A día de hoy, la teoría que cuenta con mayor respaldo es que el “paciente cero”, la primera persona en contraer el virus, se debió infectar a finales del otoño pasado. Si nos fijamos en los primeros 41 casos confirmados, podemos comprobar que el primer paciente hospitalizado empezó a tener síntomas el 1 de diciembre e ingresó en la clínica el 16 de diciembre. Esto sitúa el inicio de ese primer brote en el mercado de Wuhan, como muy tarde, a mediados de noviembre. Todo lo demás es, lamentablemente, especulativo.

No obstante, esto nos da una buena muestra de todo lo que nos queda por saber en torno al origen del virus. La parte más conocida de esta búsqueda fue seguramente la teoría que situaba al pangolín como “paso intermedio” por el que el virus pasó de los murciélagos (su huésped original) a los seres humanos. El pangolín fue indultado, pero la cuestión no quedó ahí. Los genetistas llevan meses buscando pistas en el material genético del virus que permiten reconstruir el camino que siguió hasta llegar al ser humano (un camino que parece excluir cualquier teoría de la conspiración).

Sea como sea, nos equivocaríamos si pensáramos que el interés de responder las preguntas sobre el origen exacto de la pandemia es meramente académico o, peor, fruto del “morbo” periodístico. Hace unos días, los investigadores del Proyecto Viroma Global, dedicado a estudiar los más de medio millón de virus con potencial de saltar al ser humano que estimamos que hay aún sin identificar, publicaron un estudio pendiente de salir en Nature Communications en el que identificaban al menos 630 nuevas secuencias genéticas de coronavirus en murciélagos del sur de China. Aún no han analizado el genoma completo de cada virus y, por ello, no sabemos si corresponden con 630 nuevas especies de coronavirus (o algunas son parte del mismo virus).

Pero, con esas cifras en mente, se entiende rápidamente la importancia de la pregunta.
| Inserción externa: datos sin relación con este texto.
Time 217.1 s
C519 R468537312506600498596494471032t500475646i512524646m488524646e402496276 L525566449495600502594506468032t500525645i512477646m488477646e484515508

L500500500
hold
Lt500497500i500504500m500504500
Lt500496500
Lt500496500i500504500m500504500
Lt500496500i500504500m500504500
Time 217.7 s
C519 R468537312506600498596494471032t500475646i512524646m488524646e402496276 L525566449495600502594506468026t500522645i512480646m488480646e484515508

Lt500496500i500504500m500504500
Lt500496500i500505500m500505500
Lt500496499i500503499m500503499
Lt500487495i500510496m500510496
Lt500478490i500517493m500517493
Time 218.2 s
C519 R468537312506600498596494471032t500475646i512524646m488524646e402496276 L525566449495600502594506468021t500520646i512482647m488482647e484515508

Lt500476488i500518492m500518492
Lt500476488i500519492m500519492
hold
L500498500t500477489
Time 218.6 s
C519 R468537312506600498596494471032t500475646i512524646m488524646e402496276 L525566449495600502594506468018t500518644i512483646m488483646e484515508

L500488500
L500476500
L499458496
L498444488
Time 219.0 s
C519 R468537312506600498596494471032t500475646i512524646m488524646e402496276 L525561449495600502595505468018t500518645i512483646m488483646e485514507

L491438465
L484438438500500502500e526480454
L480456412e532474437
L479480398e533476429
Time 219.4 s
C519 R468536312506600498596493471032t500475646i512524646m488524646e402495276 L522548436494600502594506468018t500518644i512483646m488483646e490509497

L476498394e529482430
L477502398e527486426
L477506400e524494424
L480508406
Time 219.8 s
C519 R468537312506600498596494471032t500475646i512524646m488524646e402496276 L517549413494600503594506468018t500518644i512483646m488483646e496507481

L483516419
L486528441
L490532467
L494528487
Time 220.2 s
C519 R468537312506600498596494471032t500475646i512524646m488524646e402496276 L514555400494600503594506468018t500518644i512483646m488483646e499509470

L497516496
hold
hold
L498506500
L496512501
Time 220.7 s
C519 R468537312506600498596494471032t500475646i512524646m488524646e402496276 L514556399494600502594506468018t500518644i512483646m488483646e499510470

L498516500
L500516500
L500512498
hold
Conocer cómo ha sido el salto a la especie humana y cuáles fueron sus primeros pasos nos puede ayudar a mejorar nuestros procedimientos de control de zoonosis, puede hacernos reflexionar sobre la inmensa tarea de empezar a cartografiar el mundo natural para tener identificados todos los virus posibles y, sobre todo, puede enfrentarnos a la verdadera dimensión de las amenazas que nos aguardan en un mundo cada vez más globalizado e interdependiente.

¿Qué letalidad tiene realmente del virus?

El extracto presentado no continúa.